I don't think there's any point in discussing the specific procedure and how major/minor it is, I've had a few keyhole surgeries and I was unexpectedly in absolute agony the first night with trapped wind in my shoulder from when they put the gas into my stomach, it was almost unbearable. I've had other more major ops that I wasnt in any pain.

coodawoodashooda · 11/02/2024 11:52

TeaGinandFags · 11/02/2024 11:42

Bin him.

Who cares what you said? You are visibly snd obviously extremely ill. Presumably you were being sarcastic.

Call someone who will come over and they can look after you and pack his clothes into bin liners.

Better yet, call ILs and ask them to help you since their son is out with his mates.

Exactly. He shouldn't have asked.

pikkumyy77 · 11/02/2024 11:55

bibblebobbles · 11/02/2024 01:05

I actually think this is fine. He'd be bored at home with me being sick, and plenty of single people have this surgery

Oh noes! Bored at home! Impossible and heartrending.!

Of course single people have surgery too—but then they make arrangements for aftercare or stay longer in the hospital.

longtompot · 11/02/2024 12:01

I thought you were meant to have someone with you for at least the first 24 hours after a GA, just in case of complications.
I understand he was at a funeral during your operation, and I apologise if I have read this wrong and he was with you for the first night, but I really think he should have been with you for that first night home especially, whether he was sat bored on the sofa or not. The fact he hasn't even checked in on you at all would speak volumes to me.
I had keyhole abdominal surgery recently and my dh made sure he was home to take care of everything and took over walking our dog. He has his office in the garden and was even concerned about going up there for a few hours, which I told him I would be fine.
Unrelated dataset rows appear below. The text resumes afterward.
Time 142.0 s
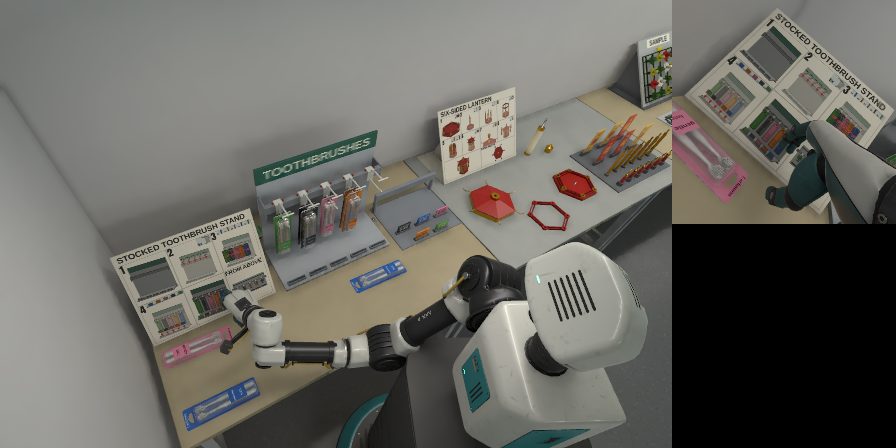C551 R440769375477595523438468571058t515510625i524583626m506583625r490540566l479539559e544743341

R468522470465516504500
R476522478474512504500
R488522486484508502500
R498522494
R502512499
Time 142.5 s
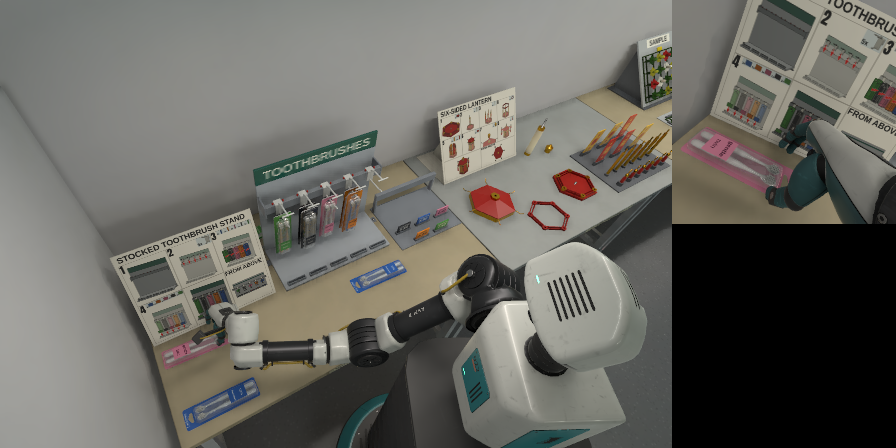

Iwasafool · 11/02/2024 12:07

That's terrible. I was expecting you to say he was going out for a couple of hours to meet friends or go to football or the gym or something and I was going to say enjoy the quiet and rest. Never in a million years did I imagine he'd leave you overnight.

I don't think you saying it was OK is relevant, he shouldn't even have asked.

I hope you are doing OK and the healing has started.

SleepingStandingUp · 11/02/2024 12:10

BlurringTheLines · 11/02/2024 00:47

He asked if you minded and you said it was fine.
You can't have it both ways.

He shouldn't have bloody well asked!